The move to real time also poses challenges for data quality, Hugg continued. “Immediacy and correctness are often difficult to manage at the same time. Many systems do a poor job of processing late and out-of-order data, preferring to collect mini-batches and process them whole. When latency is paramount, you see a return to the simpler request/response model of traditional services.” This requires technologies that can step up and compensate for these new sources of latency, such as in-memory caches, grids, and databases enabling real-time processing, Hugg explained.
Often, even cloud, with all its unlimited power, may not be the right fit for organizations seeking to get closer to real-time movement of information. For example, while the “movement of in-memory databases is fundamental to the applications, the truth is that deploying the infrastructure to support these uses outside of a data center or exclusively in a cloud is hard for real-world situations,” said Jason Andersen, VP of business line management at Stratus Technologies. “There is a need for a better infrastructure to protect real-time data at these edge locations.”

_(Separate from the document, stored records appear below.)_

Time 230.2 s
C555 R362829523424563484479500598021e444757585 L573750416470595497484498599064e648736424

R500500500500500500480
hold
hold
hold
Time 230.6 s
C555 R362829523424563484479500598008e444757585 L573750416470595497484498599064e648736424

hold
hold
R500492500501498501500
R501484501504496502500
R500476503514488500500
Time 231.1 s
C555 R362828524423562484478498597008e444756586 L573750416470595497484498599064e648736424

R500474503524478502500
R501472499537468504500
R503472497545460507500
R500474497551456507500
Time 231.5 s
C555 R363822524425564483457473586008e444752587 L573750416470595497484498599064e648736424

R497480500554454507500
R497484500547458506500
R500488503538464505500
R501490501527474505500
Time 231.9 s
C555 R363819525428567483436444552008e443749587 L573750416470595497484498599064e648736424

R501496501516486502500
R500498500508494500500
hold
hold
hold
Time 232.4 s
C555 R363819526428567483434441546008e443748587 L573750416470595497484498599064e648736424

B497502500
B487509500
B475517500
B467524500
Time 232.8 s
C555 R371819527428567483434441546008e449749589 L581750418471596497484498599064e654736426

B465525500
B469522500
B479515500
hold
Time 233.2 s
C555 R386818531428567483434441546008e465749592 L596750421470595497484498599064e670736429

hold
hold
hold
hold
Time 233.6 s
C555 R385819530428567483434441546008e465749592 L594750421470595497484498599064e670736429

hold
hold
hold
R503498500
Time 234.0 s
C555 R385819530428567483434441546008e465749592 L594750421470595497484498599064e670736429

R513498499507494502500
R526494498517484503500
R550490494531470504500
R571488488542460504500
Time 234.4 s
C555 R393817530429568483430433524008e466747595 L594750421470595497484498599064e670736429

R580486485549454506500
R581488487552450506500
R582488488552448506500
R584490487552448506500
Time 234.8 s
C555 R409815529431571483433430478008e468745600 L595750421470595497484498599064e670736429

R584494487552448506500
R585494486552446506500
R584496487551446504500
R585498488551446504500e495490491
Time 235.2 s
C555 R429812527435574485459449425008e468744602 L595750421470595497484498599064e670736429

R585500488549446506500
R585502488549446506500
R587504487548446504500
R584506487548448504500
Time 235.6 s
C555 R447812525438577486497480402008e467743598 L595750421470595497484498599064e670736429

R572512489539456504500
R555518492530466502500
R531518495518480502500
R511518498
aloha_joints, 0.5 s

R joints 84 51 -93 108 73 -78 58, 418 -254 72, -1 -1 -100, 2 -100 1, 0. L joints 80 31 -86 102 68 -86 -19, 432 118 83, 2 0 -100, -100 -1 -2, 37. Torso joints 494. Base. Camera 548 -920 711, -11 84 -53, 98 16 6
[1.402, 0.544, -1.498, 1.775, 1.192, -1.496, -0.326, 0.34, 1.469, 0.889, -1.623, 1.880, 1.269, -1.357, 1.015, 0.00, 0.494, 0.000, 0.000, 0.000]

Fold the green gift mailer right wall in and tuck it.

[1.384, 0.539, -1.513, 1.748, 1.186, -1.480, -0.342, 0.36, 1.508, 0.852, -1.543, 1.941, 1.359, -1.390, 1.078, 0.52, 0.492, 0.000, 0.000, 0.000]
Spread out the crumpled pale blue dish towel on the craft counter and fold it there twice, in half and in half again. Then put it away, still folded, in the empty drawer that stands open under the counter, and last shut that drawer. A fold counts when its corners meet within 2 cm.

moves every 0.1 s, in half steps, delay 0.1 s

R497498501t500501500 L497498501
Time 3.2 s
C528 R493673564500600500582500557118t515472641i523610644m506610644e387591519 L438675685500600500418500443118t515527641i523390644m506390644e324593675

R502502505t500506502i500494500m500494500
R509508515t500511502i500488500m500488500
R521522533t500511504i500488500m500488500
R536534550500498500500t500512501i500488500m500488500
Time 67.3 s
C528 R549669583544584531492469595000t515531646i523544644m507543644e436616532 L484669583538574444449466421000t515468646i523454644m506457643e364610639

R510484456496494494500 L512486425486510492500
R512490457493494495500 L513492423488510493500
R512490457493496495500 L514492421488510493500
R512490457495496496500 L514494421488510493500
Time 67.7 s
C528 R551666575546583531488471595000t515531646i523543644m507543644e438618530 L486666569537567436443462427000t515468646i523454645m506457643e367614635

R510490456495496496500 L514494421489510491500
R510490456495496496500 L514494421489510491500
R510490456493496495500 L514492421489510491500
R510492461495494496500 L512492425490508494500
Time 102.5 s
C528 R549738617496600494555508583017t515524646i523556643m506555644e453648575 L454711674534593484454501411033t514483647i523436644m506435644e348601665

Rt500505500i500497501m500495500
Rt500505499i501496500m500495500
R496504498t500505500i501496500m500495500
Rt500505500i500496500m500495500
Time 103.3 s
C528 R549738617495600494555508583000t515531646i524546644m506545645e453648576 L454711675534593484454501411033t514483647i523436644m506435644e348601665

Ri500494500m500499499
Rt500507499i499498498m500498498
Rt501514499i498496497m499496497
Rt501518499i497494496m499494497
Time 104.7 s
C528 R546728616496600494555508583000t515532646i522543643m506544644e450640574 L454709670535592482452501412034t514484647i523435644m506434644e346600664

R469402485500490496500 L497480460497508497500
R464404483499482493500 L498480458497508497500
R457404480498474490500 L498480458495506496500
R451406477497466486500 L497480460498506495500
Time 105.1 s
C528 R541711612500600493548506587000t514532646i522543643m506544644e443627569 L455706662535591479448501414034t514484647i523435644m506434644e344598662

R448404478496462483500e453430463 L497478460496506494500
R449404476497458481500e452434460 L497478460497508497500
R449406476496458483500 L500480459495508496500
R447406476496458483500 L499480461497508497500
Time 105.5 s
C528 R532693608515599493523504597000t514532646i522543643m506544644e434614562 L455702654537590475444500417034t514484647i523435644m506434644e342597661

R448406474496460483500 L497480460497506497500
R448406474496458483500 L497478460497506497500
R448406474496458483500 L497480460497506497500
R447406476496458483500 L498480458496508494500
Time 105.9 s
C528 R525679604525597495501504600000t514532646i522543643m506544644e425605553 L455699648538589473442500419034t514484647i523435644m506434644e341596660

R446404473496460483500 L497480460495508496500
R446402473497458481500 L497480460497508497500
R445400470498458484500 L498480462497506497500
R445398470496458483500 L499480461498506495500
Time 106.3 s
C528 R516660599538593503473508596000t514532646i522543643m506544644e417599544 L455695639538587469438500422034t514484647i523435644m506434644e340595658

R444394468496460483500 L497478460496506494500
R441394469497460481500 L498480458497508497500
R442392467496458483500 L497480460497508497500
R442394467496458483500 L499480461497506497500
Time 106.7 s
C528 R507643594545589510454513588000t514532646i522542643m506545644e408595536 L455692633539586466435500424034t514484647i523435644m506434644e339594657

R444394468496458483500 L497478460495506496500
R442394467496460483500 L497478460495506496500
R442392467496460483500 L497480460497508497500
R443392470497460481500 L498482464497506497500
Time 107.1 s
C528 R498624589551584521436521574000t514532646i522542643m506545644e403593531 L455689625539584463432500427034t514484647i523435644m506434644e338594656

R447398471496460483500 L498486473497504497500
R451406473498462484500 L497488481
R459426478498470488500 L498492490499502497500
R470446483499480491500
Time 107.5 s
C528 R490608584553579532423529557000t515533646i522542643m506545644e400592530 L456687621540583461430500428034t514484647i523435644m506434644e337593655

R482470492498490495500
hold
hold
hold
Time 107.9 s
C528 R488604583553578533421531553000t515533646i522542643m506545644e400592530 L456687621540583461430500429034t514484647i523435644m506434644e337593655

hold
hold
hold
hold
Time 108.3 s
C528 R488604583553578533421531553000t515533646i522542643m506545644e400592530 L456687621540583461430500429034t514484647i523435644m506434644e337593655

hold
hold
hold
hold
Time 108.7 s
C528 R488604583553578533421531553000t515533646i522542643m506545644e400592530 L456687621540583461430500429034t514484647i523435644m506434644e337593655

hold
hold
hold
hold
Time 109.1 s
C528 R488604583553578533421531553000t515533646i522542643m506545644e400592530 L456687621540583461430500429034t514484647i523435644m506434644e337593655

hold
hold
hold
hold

Nowhere is the need for real-time and reduced latency felt more strongly than in efforts to leverage the Internet of Things (IoT). Capturing data in real time, tied to IoT, can be effective only with systems capable of cost-effectively handling large data volumes with very low latencies, said Joshi of Redis Labs. “Being able to implement adaptive applications powered by machine learning in real time is a critical aspiration for most enterprises, but real-time databases that can power such applications with built-in capabilities are most likely to make these aspirations a reality.” Joshi added that another critical force in making the data-driven enterprise a reality is the shift in hardware technology, which puts more cost-effective memory such as flash within reach of applications. “Datasets that can deliver the real-time performance of memory but with the cost-effectiveness of flash are likely to create a competitive edge for enterprise,” she said.
Metadata and Data Catalogs
Despite all the hype and excitement about data-driven, AI-savvy enterprises, there is a fundamental component of data management that managers are beginning to embrace: keeping track of data assets and making them discoverable to decision makers. With data streaming in from a wide variety of internal and external sources, there needs to be a way to intelligently track, archive, and identify what is available to decision makers and applications. Metadata repositories and data catalogs are the way this can be achieved. “People tend to focus on things like in-memory and other speed-and-feeds sorts of metrics when they think about real-time technologies,” said Joe Pasqua, executive VP at MarkLogic. “But that assumes you’ve got all the relevant data in one place and you’re just trying to serve it up quickly. That’s the easy part. The real enabler is making the data available in the first place. This is made possible by a strong metadata solution to describe what and where the data is, and a multi-model approach that allows access to the varied shapes, sizes, and formats of the data across your organization, including graphs, documents, rows, geospatial, and so on.”
Metadata is also key to the success of AI, as well. “When AI can be leveraged to automatically and accurately append metadata attributes to information, the whole game changes,” said Greg Milliken, senior VP of marketing for M-Files. “AI can automatically evaluate the file contents for specific terms like a customer name, project, or case as well as the type or class of document—a contract, invoice, project plan, financial report—and then apply those metadata attributes to the file. This automatically initiates workflow processes and establishes access permissions, so only authorized people can access the information—such as the project team, the HR department, or those managing a specific case.” The result, Milliken continued, “is a more intelligent and streamlined information environment that not only ensures consistency in how content is organized, but also that information is intelligently linked to other relevant data, content, and processes to deliver a 360-degree view of structured data and unstructured content residing in different business systems.”
Open Source Prevails
Open source technologies have emerged that support the emerging real-time data center, said Marc Concannon, CTO of Clavis Insight. These include Kafka for capturing and distributing incoming streaming data; NiFi for data routing; Ignite for faster in memory process of the incoming data; Hadoop 2.0 for data access and storage; and Kubernetes for managing how we scale a streaming infrastructure which is susceptible to bursts. “All of these technologies are relatively new to our stack,” Concannon pointed out. “But these technologies at their core are all about working with more and more data and extracting the relevant insights from this data quicker and hence making it available to our customers quicker.”
Hadoop “does enable a lot of tools which are focused on streaming and it also enables quicker access to the core insights on large datasets which is not really possible or would mean a long wait on more traditional technologies, said Concannon. “This, to me, is all about making more data available at decision time.”